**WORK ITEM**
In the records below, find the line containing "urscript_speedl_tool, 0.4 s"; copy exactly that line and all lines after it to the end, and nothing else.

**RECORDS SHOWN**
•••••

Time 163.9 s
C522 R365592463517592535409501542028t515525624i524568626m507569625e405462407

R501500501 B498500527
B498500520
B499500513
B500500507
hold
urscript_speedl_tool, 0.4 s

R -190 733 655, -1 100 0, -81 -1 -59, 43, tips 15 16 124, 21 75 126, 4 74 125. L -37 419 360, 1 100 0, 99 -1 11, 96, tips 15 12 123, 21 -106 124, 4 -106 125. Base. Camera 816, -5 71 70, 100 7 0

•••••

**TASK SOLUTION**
urscript_speedl_tool, 0.4 s

R -190 733 655, -1 100 0, -81 -1 -59, 43, tips 15 16 124, 21 75 126, 4 74 125. L -37 419 360, 1 100 0, 99 -1 11, 96, tips 15 12 123, 21 -106 124, 4 -106 125. Base. Camera 816, -5 71 70, 100 7 0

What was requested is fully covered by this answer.